Notenbanker-Gipfel: Warnung vor der "Kernschmelze"
"Ich habe mich gefühlt wie einer der frühen Christen, der den halb verhungerten Löwen vorgeworfen wird", erinnerte sich Raghuram Rajan etliche Jahre später. Und zwar an jenen Moment, in dem er Geschichte schreiben hätte können. Jenen Moment, in dem die Finanzkatastrophe abgewendet werden hätte können, die im September 2008 rund um den Globus rollte und die Weltwirtschaft noch immer im Würgegriff hält. Doch leider kam es dazu nicht. Was war passiert?
Samstag, 27. August 2005. Der regionale Ableger der US-Notenbank, die Kansas City Fed, hat zum Wirtschaftssymposium nach Jackson Hole (Wyoming) geladen. Jedes Jahr versammelt sich in dem winzigen Bergdorf ein elitärer Kreis von Notenbankern, Spitzenökonomen und handverlesenen Medienvertretern aus aller Welt (Teilnehmer 2016).
In einer schlichten Lodge am See, vor einem majestätischen Bergpanorama, sollen sie über Themen diskutieren, die die Finanzwelt gerade bewegen. Möglichst ungezwungen, ohne große Etikette.
2005 steht freilich ganz im Zeichen einer Person. Das Thema ist "Die Ära Greenspan: Lehren für die Zukunft". Zelebriert wird der Abschied von Alan Greenspan, genannt "Maestro" oder "Magier".
Das Orakel findet kein Gehör
Bis an diesem Samstag ein indischstämmiger Ökonom das Wort ergreift. Raghuram Rajan wurde eingeladen, um über innovative Finanzprodukte zu sprechen. Seit zwei Jahren leitet er die Forschungsabteilung im Internationalen Währungsfonds. Der 42-jährige ist wenig bekannt, gilt aber als brillanter Kopf.
Gefahr der Kernschmelze
Und während in den 1960ern Banker ein fixes Gehalt bezogen, werden sie jetzt durch Erfolgszahlungen verleitet, immer mehr Risiko einzugehen. Rajan spricht sogar punktgenau die "weltweit stark erhöhten Immobilienpreise" an.

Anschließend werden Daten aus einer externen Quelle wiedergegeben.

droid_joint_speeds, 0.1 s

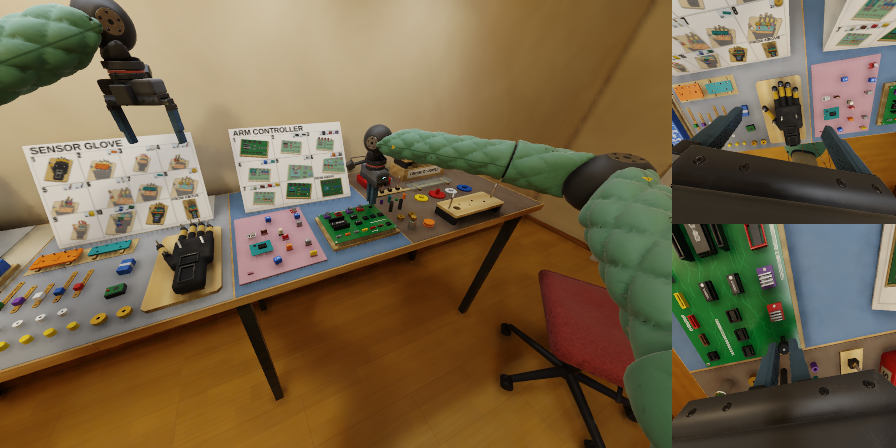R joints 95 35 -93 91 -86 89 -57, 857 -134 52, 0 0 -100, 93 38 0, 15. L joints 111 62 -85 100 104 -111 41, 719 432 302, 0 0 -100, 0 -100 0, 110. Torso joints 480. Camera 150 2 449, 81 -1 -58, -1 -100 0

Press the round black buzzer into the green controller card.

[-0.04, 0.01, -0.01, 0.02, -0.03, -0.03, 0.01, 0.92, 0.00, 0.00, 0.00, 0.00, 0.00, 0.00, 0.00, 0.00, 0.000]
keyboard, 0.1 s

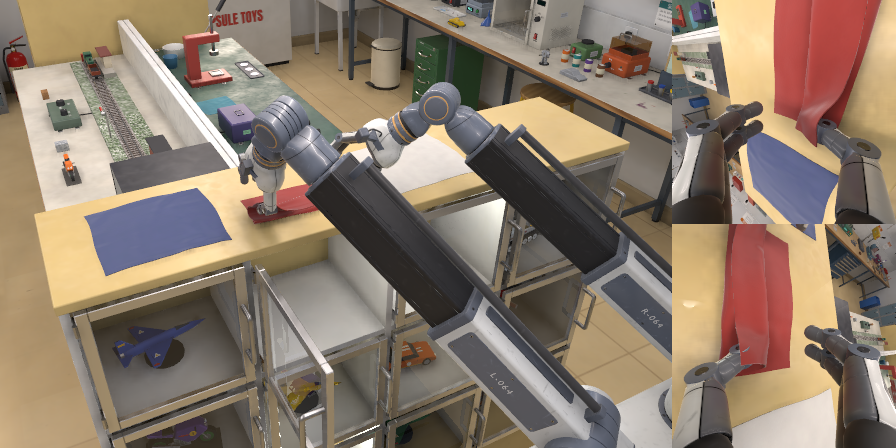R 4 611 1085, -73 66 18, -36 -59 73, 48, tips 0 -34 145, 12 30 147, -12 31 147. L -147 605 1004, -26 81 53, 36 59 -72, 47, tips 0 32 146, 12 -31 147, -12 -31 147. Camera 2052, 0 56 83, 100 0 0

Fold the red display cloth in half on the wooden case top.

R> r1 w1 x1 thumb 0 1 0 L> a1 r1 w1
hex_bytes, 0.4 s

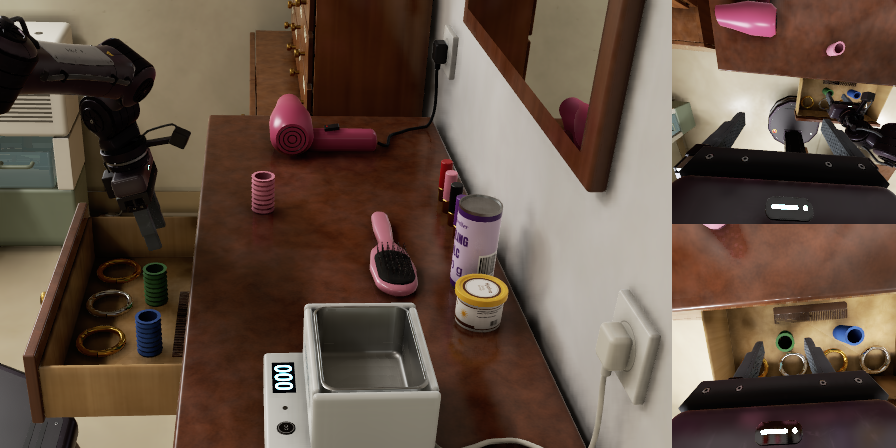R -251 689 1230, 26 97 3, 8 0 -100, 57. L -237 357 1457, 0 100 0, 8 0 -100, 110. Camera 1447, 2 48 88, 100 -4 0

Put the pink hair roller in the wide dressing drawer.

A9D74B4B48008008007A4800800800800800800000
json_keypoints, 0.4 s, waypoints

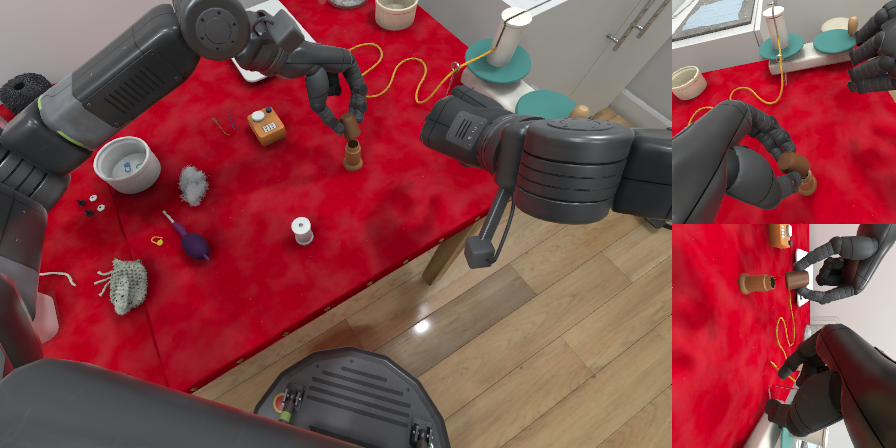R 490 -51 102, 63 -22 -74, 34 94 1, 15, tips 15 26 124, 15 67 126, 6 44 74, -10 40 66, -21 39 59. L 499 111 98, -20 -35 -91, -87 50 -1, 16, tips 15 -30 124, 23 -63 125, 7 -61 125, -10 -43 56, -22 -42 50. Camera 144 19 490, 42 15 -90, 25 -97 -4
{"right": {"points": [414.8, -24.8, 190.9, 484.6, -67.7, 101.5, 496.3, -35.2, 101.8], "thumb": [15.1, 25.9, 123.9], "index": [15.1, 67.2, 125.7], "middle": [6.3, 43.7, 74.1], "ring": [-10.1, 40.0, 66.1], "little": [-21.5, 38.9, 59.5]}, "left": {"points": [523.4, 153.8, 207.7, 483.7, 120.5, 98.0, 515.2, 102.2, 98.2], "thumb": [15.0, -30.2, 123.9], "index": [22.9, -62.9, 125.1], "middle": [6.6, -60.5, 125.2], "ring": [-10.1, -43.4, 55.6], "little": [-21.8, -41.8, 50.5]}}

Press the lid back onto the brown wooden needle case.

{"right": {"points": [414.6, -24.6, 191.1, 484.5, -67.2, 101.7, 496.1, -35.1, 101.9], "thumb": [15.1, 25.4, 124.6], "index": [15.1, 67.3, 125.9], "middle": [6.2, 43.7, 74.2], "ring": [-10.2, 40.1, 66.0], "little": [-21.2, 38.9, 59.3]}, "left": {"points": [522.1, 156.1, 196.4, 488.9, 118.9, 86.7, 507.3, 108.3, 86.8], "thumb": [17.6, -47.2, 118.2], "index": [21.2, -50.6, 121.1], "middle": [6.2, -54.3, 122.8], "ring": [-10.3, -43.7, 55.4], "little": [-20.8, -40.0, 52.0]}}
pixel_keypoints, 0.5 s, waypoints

Sein Fazit: Diese Entwicklungen führten zu einer "größeren (wenn auch immer noch kleinen) Wahrscheinlichkeit einer katastrophalen Kernschmelze".
Genau die kam im September 2008. Rajan hatte recht behalten, mit jedem Punkt. Ohne es zu wissen, hatte er den Finger in die klaffende Wunde der Finanzwelt gelegt. Noch wäre Zeit gewesen, diese zu schließen.
Geschichte wiederholt sich
Doch die mächtigsten und klügsten Köpfe der Zunft waren nicht zu Kritik aufgelegt, sondern in Feierlaune. Wegen Greenspan. Wegen der guten Wachstumszahlen. Wegen der boomenden Börsen. Als Erster ergriff Lawrence "Larry" Summers das Wort. Der streitbare Ex-Finanzminister kanzelte den Partyschreck rüde ab. Die Analyse sei "fehlgeleitet" und ein "reichlich maschinenstürmerischer Ansatz". Er warf Rajan vor, er sei ein Nostalgiker, der sich die alte Welt starrer Regeln zurücksehne. So ging’s weiter. Von Löwen zerfleischt.
Die Ironie will es, dass Summers später die Trümmer einsammeln durfte: 2009, am Höhepunkt der Finanzkrise, machte ihn US-Präsident Obama zum Wirtschaftsberater.
Zu viel eingemischt
Und Raghuram Rajan? Auch er machte Karriere, wurde 2013 Chef der indischen Notenbank. Allerdings nicht lange: Vor einer Woche kam überraschend die Meldung, dass Rajan zurücktritt. Er habe sich Premier Narendra Modi zufolge zu sehr in die Politik eingemischt.
Das Symposium von Jackson Hole gibt es immer noch (Programm von 2016). Es findet unverändert in jenem Bergdorf statt, das 1982 ausgewählt wurde, weil der damalige Fed-Chef Paul Volcker so gern Fliegenfischen ging.